Demanding Dignity at Work: A Book Talk with Steven Greenhouse
Helping build economic opportunity for the American working class also means understanding the roots of the challenges they are facing. For labor reporter and former New York Times Journalist Steven Greenhouse the cause of many of the headwinds facing the middle class is a decline in worker power, and a reinvigorated labor movement should be part of any solution.
Greenhouse discussed his view, laid out in more length in his new book Beaten Down, Worked Up – The Past, Present, and Future of American Labor, at the Aspen Institute this week. The book looks at past labor organizing and the lessons it has for today.

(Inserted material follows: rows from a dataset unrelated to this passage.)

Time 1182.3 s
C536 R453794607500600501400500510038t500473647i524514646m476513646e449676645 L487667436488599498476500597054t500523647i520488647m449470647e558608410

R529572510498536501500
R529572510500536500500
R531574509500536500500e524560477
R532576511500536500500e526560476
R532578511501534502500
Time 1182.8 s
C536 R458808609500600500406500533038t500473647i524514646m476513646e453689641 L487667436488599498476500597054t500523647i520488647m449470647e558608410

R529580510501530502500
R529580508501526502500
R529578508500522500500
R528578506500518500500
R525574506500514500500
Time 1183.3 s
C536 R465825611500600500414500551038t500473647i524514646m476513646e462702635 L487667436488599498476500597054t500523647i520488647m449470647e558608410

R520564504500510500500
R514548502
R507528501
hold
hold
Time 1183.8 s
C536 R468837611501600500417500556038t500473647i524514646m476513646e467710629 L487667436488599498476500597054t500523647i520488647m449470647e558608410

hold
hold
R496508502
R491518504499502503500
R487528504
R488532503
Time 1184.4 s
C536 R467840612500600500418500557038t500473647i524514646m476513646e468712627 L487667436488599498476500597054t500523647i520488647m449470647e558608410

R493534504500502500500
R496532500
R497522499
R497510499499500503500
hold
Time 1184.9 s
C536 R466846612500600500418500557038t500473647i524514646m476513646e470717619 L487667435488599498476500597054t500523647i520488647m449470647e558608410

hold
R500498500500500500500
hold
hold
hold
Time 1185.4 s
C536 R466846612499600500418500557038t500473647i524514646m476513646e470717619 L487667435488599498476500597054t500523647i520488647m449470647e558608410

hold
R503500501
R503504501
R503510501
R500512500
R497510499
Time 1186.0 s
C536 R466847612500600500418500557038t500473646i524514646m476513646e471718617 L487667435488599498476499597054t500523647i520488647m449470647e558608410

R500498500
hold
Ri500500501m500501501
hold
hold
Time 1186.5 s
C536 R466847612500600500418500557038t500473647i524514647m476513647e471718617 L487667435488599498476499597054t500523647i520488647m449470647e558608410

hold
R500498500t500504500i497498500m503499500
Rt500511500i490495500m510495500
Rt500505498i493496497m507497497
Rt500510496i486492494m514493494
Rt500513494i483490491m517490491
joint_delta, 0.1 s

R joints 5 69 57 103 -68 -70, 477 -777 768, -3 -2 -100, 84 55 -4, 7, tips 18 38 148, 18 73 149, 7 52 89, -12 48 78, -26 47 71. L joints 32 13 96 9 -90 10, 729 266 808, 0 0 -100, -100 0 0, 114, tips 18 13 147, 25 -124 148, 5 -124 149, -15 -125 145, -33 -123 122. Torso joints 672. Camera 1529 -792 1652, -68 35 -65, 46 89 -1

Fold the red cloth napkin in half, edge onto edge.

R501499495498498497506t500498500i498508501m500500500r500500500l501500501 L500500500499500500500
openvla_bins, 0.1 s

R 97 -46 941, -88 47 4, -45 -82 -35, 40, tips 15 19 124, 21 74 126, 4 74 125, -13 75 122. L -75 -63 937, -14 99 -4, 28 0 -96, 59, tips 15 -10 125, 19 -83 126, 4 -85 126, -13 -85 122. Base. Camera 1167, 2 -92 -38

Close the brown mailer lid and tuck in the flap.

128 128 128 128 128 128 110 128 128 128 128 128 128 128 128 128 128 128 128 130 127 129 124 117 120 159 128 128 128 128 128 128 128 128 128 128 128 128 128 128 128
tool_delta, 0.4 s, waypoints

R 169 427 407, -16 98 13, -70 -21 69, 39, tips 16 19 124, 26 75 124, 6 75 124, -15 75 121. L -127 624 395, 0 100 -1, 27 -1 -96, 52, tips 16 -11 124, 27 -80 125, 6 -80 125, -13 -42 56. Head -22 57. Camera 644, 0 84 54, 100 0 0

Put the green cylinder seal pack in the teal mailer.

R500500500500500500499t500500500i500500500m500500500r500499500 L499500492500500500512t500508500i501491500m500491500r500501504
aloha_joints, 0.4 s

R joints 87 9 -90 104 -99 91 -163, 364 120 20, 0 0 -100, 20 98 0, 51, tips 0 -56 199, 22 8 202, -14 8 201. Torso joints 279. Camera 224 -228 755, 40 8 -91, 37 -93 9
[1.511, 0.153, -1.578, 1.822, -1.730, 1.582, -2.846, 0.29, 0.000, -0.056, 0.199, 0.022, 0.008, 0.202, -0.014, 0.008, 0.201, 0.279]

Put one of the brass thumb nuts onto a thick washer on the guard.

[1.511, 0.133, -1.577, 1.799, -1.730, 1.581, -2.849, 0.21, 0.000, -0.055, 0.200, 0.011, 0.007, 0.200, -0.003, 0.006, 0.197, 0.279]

“Worker power in America has fallen to a dismal low, I submit to its lowest since WWII and probably since the Great Depression,” Greenhouse argued. And consequently, “Americans feel the system is deeply rigged” even if they can’t precisely perceive the causes.
Greenhouse noted that wages for workers are roughly equivalent to where they were in 1973 after adjusting for inflation. Further, he argued that worker pay has failed to keep pace with productivity growth while CEO pay has increased 940% since 1978 according to one study.
Greenhouse noted the disparity between workers who expressed approval of unions or interest in joining a union and the actual low rates of unionization in the U.S. “In no other industrial nation do corporations fight as hard to beat back labor unions,” he argues.
He argues for giving labor unions more opportunity to communicate with workers during unionization drives, finding ways to catalyze industrywide or sectoral bargaining to concentrate worker power, and reforming campaign finance laws to stop incentivizing politicians to prioritize business owners over the needs of labor. “Every American who cares about a fairer economy needs to focus far more on fixing our broken campaign finance system,” Greenhouse noted.
While acknowledging challenges, Greenhouse also sees recent signs for optimism including teacher strikes in Oklahoma and West Virginia and a renewed focus on unionization among presidential candidates.
Spotlight will continue to track issues around workers’ right in the presidential campaign and other policy debates in the months ahead.